2019 Volume 84 Issue 1 Pages 89-92
Cytological investigations have been carried out in one wild accession of Anemone rupicola Cambess. collected from the cold deserts of Ladakh division of Jammu & Kashmir India. The chromosome count of 2n=16 was observed and is the first chromosome record for the species from India. Meiotic analysis showed structural heterozygosity for reciprocal translocations as indicated by the presence of multiple associations of four chromosomes. Detailed meiotic analysis showed Pollen Mother Cells (PMCs) with laggards (32.87%) and chromatin bridges (21.91%) at anaphases I, II (A I, II)/telophases I, II (T I, T II), leading to abnormal microsporogenesis. Consequently, abnormal sporads such as triads (37.14%) and polyads (28.57%) were formed. Structural heterozygosis and other associated abnormal meiotic irregularities in the species showed considerable pollen sterility (32.20%) which could be attributed to the presence of ring/chain shaped multivalent in PMCs.
Anemone rupicola Cambess. (Ranunculaceae) called as ‘Rock anemone’ ‘Wood anemone’ or ‘Wild swan’ is an erect, silky-pubescent, perennial herb characterized by large showy white flowers with pinkish undersides and a central boss of yellow stamens. A very common species grows on rocks, stream sides, stone cliffs and gravelly slopes between elevations 2400–4400 m in India. It is a hardy species and can withstand temperatures as low as −20°C. The seeds of plant are used against the number of ailments such as stomach worms, sharp pain, snake bites, tumor, indigestion, and gonorrhoea (Hao et al. 2017). The sap of crushed leaves is also used in treating of ears with pus.
As a part of a project to explore the cytogenetical diversity in the plants of Indian cold deserts, the present studies have been carried out in A. rupicola on an individual plant basis from the Ladakh Division of Jammu and Kashmir. The individual accession exists at the diploid level but showed evidence of reciprocal translocations. The present communication covers chromosome count, detailed meiotic course, microsporogenesis, and pollen fertility in the studied individual.

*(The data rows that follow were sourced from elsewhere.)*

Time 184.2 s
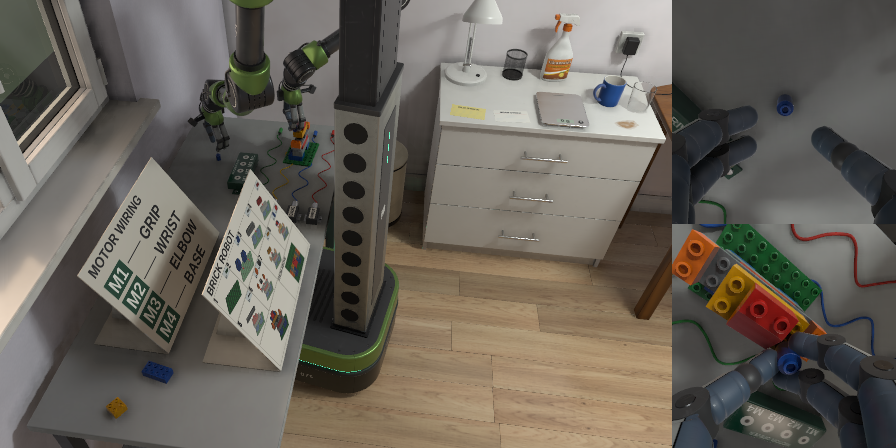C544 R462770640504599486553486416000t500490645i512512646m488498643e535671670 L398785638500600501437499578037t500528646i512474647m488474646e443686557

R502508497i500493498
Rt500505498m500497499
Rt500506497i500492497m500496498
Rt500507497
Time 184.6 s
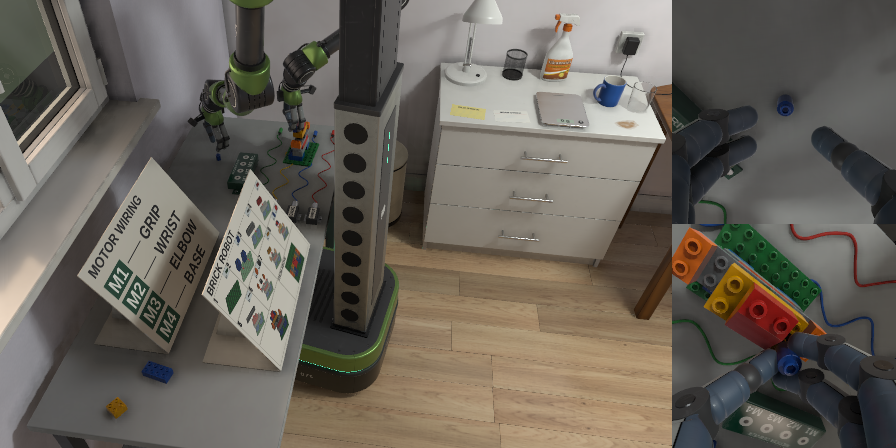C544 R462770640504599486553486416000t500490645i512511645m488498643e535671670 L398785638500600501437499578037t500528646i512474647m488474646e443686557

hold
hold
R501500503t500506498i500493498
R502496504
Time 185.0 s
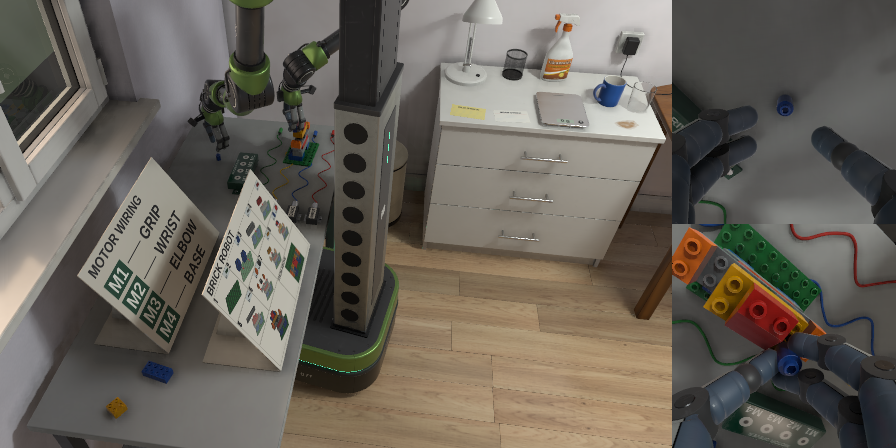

For male meiotic studies, individuals were collected from a wild accession in the Sapi, Kargil District of Ladakh Division (elevation 4300 m) during July 2017. The young floral buds of various sizes of each individual were fixed in freshly prepared Carnoy’s fixative (6 ethanol : 3 chloroform : 1 acetic acid, v/v/v) for 24 h and stored in 70% ethanol in a refrigerator at 4°C. Young anthers of each plant were squashed in 1% acetocarmine and slides of PMCs were prepared. PMCs were carefully examined for chromosome counts during late prophase 1 (P I), metaphase I (M I) and A I/A II. A total of 113 PMCs were examined for determining the chromosome counts while 20–30 slides were prepared from different anthers of each plant for analysis of chromosomal associations. The sporad analysis was made by examining 400–500 PMCs of the plant by squashing the anthers in 1% acetocarmine. Pollen fertility was estimated through a stainability test, for which mature anthers were squashed in glycerol–acetocarmine (1 : 1) and 1% aniline blue dye. The pollen grains with fully stained cytoplasm and nuclei were counted as fertile and those with partially stained or unstained cytoplasm were as sterile. The voucher specimen was deposited d as PUN 62197 in the Herbarium, Department of Botany, Punjabi University, Patiala (PUN).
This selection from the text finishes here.